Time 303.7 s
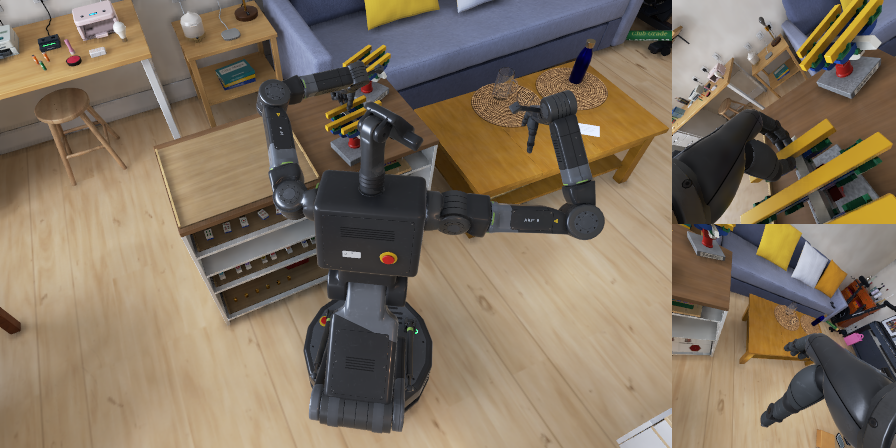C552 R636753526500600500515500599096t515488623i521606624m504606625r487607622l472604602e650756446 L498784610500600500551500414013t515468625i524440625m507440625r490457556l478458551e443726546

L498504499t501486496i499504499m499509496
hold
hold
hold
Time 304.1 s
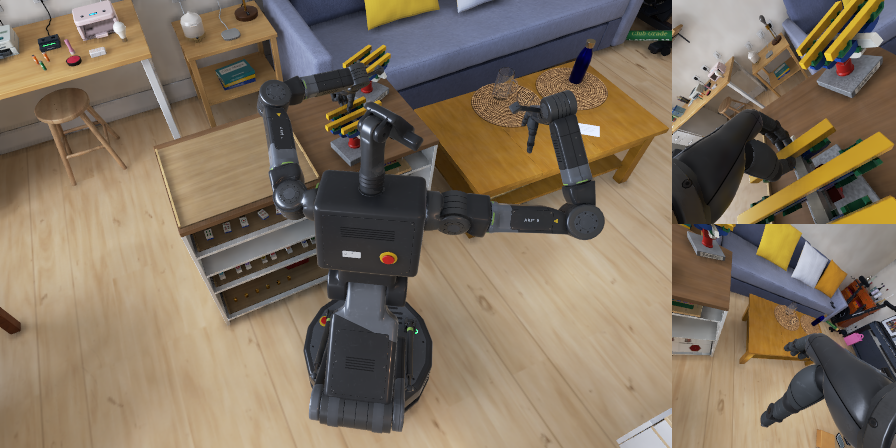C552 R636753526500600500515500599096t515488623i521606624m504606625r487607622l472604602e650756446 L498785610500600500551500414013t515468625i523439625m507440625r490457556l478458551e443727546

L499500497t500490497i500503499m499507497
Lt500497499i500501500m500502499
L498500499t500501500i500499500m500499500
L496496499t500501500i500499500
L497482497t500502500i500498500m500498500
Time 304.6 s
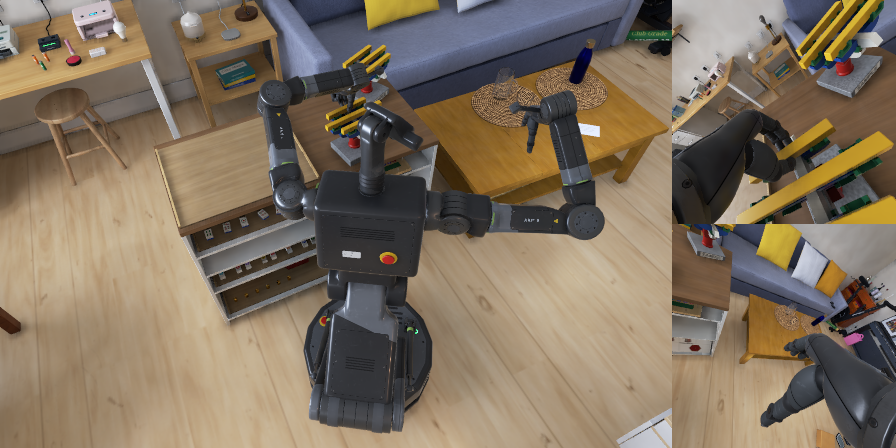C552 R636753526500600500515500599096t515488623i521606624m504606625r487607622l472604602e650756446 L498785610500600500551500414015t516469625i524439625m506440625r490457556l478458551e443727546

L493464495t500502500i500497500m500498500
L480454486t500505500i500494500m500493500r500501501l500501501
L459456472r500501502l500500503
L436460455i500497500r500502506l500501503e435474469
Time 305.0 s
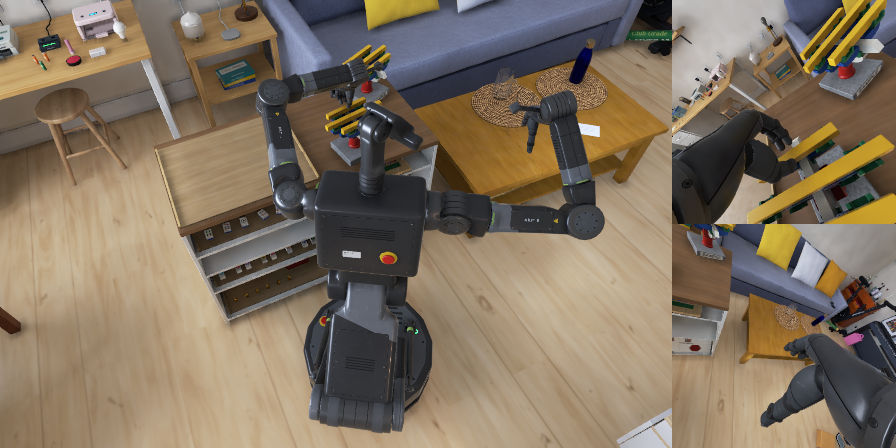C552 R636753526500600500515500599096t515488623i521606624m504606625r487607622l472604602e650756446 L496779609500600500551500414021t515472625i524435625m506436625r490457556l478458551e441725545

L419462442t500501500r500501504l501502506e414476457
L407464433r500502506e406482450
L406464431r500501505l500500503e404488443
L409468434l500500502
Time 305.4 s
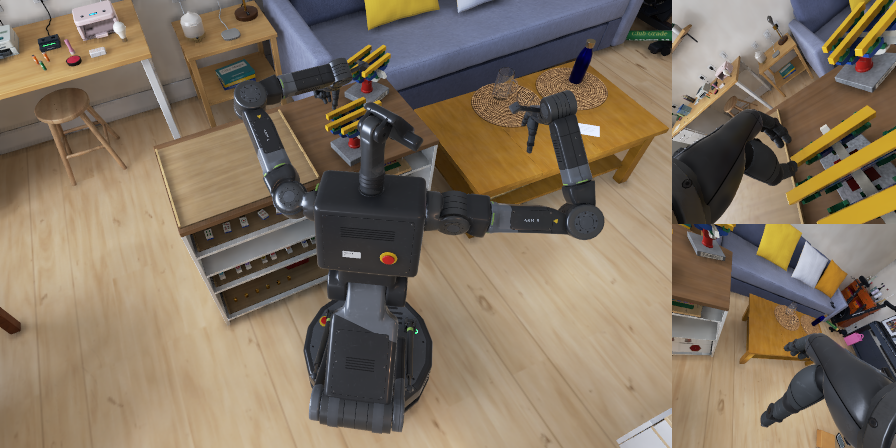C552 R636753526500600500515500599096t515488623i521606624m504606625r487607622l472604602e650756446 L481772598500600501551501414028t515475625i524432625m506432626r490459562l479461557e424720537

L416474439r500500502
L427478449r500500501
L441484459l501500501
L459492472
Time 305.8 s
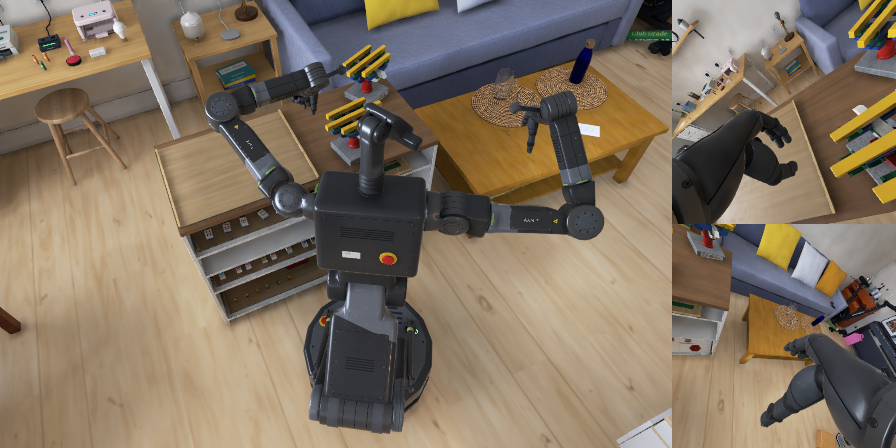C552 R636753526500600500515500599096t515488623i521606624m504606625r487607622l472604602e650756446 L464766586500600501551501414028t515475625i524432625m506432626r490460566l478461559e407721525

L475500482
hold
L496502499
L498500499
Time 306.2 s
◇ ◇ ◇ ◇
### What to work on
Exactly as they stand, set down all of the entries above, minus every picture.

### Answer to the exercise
Time 303.7 s
C552 R636753526500600500515500599096t515488623i521606624m504606625r487607622l472604602e650756446 L498784610500600500551500414013t515468625i524440625m507440625r490457556l478458551e443726546

L498504499t501486496i499504499m499509496
hold
hold
hold
Time 304.1 s
C552 R636753526500600500515500599096t515488623i521606624m504606625r487607622l472604602e650756446 L498785610500600500551500414013t515468625i523439625m507440625r490457556l478458551e443727546

L499500497t500490497i500503499m499507497
Lt500497499i500501500m500502499
L498500499t500501500i500499500m500499500
L496496499t500501500i500499500
L497482497t500502500i500498500m500498500
Time 304.6 s
C552 R636753526500600500515500599096t515488623i521606624m504606625r487607622l472604602e650756446 L498785610500600500551500414015t516469625i524439625m506440625r490457556l478458551e443727546

L493464495t500502500i500497500m500498500
L480454486t500505500i500494500m500493500r500501501l500501501
L459456472r500501502l500500503
L436460455i500497500r500502506l500501503e435474469
Time 305.0 s
C552 R636753526500600500515500599096t515488623i521606624m504606625r487607622l472604602e650756446 L496779609500600500551500414021t515472625i524435625m506436625r490457556l478458551e441725545

L419462442t500501500r500501504l501502506e414476457
L407464433r500502506e406482450
L406464431r500501505l500500503e404488443
L409468434l500500502
Time 305.4 s
C552 R636753526500600500515500599096t515488623i521606624m504606625r487607622l472604602e650756446 L481772598500600501551501414028t515475625i524432625m506432626r490459562l479461557e424720537

L416474439r500500502
L427478449r500500501
L441484459l501500501
L459492472
Time 305.8 s
C552 R636753526500600500515500599096t515488623i521606624m504606625r487607622l472604602e650756446 L464766586500600501551501414028t515475625i524432625m506432626r490460566l478461559e407721525

L475500482
hold
L496502499
L498500499
Time 306.2 s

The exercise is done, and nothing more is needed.